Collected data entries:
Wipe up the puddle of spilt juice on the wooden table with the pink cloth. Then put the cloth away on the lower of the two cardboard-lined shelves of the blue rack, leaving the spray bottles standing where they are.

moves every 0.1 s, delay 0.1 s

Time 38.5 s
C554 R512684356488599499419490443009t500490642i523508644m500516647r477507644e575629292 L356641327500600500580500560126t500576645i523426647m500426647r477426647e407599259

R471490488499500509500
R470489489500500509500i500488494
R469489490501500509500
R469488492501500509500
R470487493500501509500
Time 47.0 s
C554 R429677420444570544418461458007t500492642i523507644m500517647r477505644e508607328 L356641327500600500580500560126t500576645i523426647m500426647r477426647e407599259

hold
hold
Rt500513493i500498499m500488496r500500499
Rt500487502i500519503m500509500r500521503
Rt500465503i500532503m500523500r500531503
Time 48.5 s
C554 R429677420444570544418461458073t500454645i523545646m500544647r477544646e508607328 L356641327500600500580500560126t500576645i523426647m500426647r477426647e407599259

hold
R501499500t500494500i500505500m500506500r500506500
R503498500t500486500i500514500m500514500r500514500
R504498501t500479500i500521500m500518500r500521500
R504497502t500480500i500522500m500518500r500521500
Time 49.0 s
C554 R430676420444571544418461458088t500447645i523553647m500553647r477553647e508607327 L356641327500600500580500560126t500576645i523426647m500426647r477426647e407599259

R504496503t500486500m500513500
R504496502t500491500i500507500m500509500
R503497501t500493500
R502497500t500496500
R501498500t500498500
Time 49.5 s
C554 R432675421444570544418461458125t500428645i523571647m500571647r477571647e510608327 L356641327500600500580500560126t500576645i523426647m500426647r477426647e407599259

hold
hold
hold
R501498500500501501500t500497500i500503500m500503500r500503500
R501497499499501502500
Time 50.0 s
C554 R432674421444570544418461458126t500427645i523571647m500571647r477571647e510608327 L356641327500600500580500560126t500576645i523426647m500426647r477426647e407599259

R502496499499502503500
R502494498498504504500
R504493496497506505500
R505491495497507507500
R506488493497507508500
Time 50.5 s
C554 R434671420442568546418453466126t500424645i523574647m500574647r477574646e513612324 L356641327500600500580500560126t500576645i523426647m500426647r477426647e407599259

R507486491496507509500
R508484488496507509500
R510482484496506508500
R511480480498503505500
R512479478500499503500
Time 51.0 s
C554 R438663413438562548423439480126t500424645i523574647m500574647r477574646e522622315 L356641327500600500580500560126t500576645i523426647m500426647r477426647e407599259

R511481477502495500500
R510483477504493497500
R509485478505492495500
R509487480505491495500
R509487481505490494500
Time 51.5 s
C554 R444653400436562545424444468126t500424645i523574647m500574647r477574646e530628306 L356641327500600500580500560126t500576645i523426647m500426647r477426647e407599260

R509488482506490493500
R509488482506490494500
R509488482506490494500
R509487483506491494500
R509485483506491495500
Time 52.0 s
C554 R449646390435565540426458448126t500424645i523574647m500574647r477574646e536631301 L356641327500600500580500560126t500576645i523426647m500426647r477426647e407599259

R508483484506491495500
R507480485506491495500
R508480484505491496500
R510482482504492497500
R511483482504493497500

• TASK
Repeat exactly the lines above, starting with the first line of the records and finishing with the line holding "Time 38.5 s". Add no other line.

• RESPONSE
Wipe up the puddle of spilt juice on the wooden table with the pink cloth. Then put the cloth away on the lower of the two cardboard-lined shelves of the blue rack, leaving the spray bottles standing where they are.

moves every 0.1 s, delay 0.1 s

Time 38.5 s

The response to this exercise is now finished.